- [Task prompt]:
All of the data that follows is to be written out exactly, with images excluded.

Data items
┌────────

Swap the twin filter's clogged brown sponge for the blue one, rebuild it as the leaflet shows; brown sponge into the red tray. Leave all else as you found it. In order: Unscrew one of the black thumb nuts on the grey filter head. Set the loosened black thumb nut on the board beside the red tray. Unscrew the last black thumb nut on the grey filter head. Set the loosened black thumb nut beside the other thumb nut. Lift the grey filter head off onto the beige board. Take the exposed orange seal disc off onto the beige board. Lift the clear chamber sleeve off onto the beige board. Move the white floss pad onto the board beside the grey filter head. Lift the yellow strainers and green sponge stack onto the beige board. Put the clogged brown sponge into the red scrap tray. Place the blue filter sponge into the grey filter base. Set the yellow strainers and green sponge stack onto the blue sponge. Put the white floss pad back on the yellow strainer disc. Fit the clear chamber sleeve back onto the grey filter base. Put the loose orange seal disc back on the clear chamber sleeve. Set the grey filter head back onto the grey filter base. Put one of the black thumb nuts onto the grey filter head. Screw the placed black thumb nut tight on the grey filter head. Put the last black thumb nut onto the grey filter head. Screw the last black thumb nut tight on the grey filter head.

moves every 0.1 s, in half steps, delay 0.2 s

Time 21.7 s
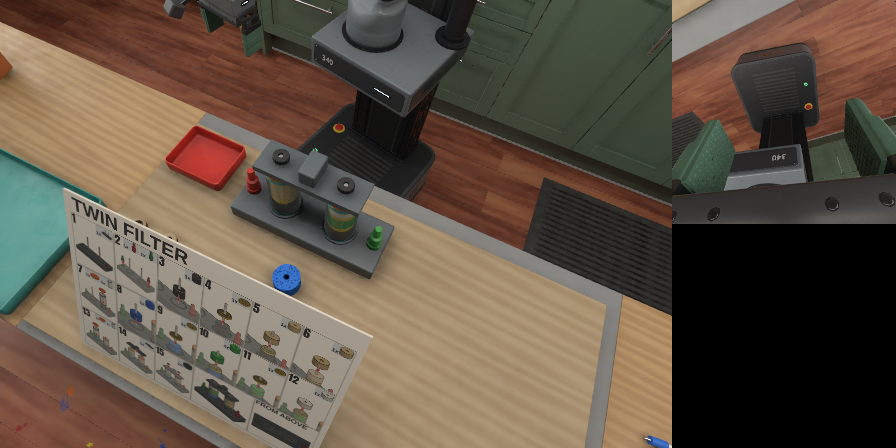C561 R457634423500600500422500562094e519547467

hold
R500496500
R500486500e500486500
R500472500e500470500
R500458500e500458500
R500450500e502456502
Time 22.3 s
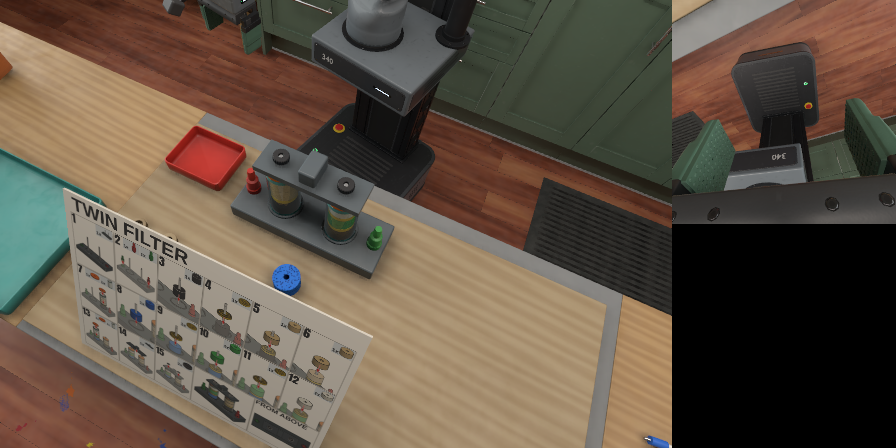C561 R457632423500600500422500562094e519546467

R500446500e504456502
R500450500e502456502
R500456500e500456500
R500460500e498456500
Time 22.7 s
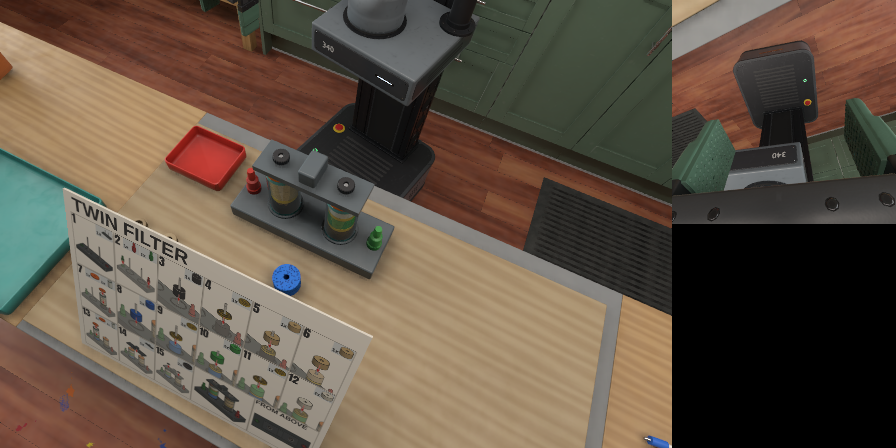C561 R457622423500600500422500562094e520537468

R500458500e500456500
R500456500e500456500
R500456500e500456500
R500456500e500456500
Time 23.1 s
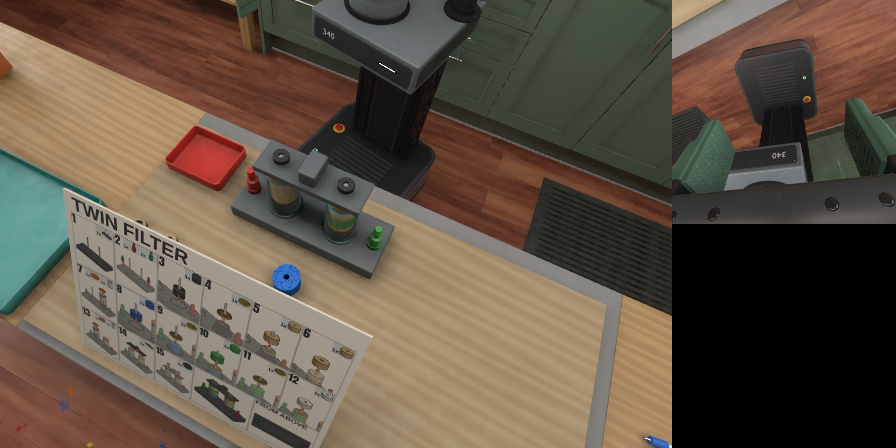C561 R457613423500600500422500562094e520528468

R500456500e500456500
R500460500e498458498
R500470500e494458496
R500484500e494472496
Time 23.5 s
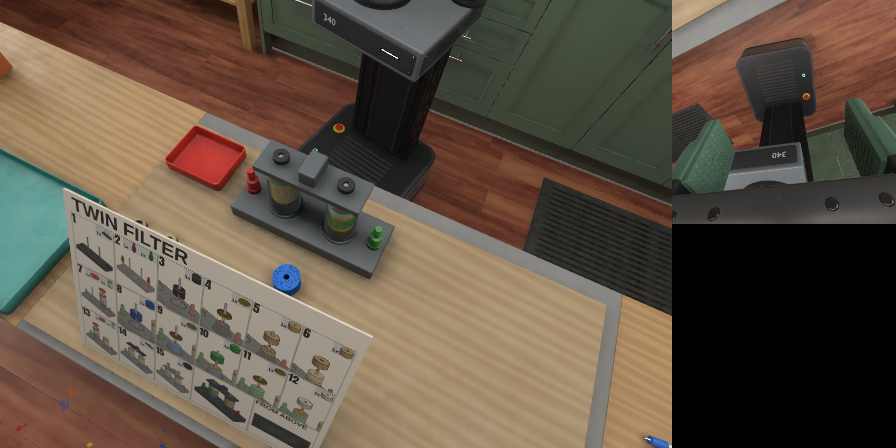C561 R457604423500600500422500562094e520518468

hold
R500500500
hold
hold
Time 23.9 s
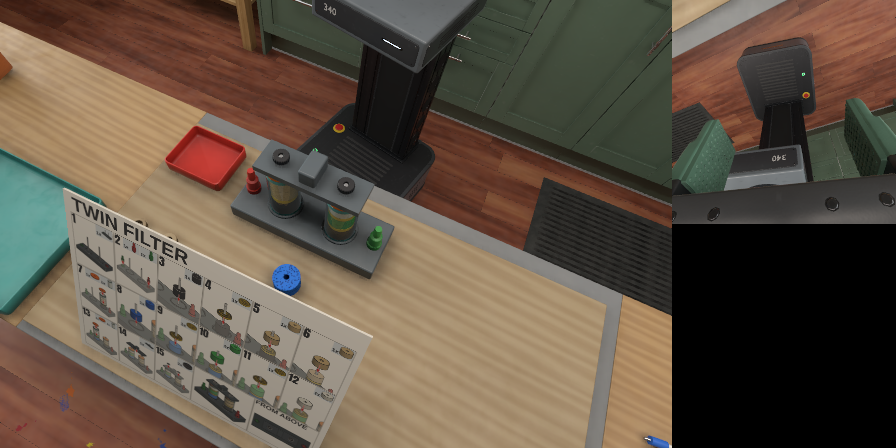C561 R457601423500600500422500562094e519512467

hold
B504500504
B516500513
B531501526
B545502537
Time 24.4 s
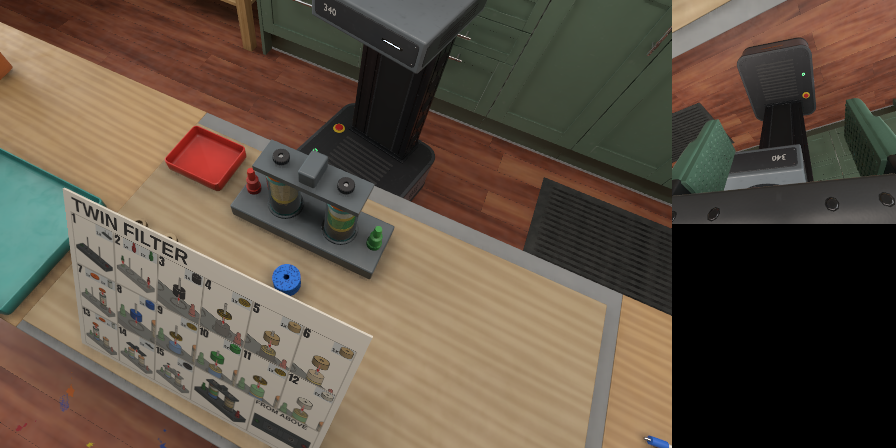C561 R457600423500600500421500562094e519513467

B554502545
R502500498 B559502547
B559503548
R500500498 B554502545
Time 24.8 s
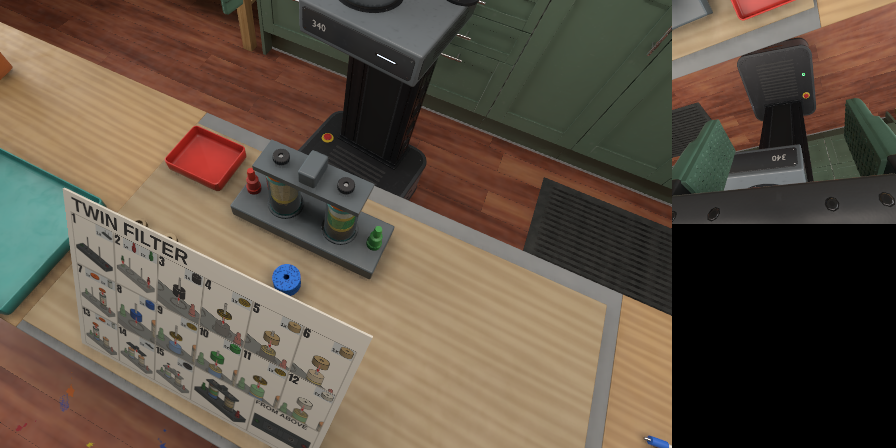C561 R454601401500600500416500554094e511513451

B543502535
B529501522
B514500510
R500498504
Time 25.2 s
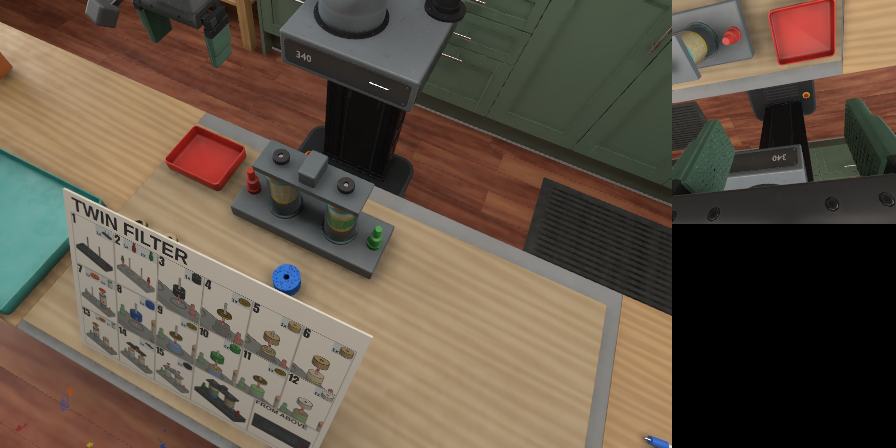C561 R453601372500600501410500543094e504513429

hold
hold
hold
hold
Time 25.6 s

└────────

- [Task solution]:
Swap the twin filter's clogged brown sponge for the blue one, rebuild it as the leaflet shows; brown sponge into the red tray. Leave all else as you found it. In order: Unscrew one of the black thumb nuts on the grey filter head. Set the loosened black thumb nut on the board beside the red tray. Unscrew the last black thumb nut on the grey filter head. Set the loosened black thumb nut beside the other thumb nut. Lift the grey filter head off onto the beige board. Take the exposed orange seal disc off onto the beige board. Lift the clear chamber sleeve off onto the beige board. Move the white floss pad onto the board beside the grey filter head. Lift the yellow strainers and green sponge stack onto the beige board. Put the clogged brown sponge into the red scrap tray. Place the blue filter sponge into the grey filter base. Set the yellow strainers and green sponge stack onto the blue sponge. Put the white floss pad back on the yellow strainer disc. Fit the clear chamber sleeve back onto the grey filter base. Put the loose orange seal disc back on the clear chamber sleeve. Set the grey filter head back onto the grey filter base. Put one of the black thumb nuts onto the grey filter head. Screw the placed black thumb nut tight on the grey filter head. Put the last black thumb nut onto the grey filter head. Screw the last black thumb nut tight on the grey filter head.

moves every 0.1 s, in half steps, delay 0.2 s

Time 21.7 s
C561 R457634423500600500422500562094e519547467

hold
R500496500
R500486500e500486500
R500472500e500470500
R500458500e500458500
R500450500e502456502
Time 22.3 s
C561 R457632423500600500422500562094e519546467

R500446500e504456502
R500450500e502456502
R500456500e500456500
R500460500e498456500
Time 22.7 s
C561 R457622423500600500422500562094e520537468

R500458500e500456500
R500456500e500456500
R500456500e500456500
R500456500e500456500
Time 23.1 s
C561 R457613423500600500422500562094e520528468

R500456500e500456500
R500460500e498458498
R500470500e494458496
R500484500e494472496
Time 23.5 s
C561 R457604423500600500422500562094e520518468

hold
R500500500
hold
hold
Time 23.9 s
C561 R457601423500600500422500562094e519512467

hold
B504500504
B516500513
B531501526
B545502537
Time 24.4 s
C561 R457600423500600500421500562094e519513467

B554502545
R502500498 B559502547
B559503548
R500500498 B554502545
Time 24.8 s
C561 R454601401500600500416500554094e511513451

B543502535
B529501522
B514500510
R500498504
Time 25.2 s
C561 R453601372500600501410500543094e504513429

hold
hold
hold
hold
Time 25.6 s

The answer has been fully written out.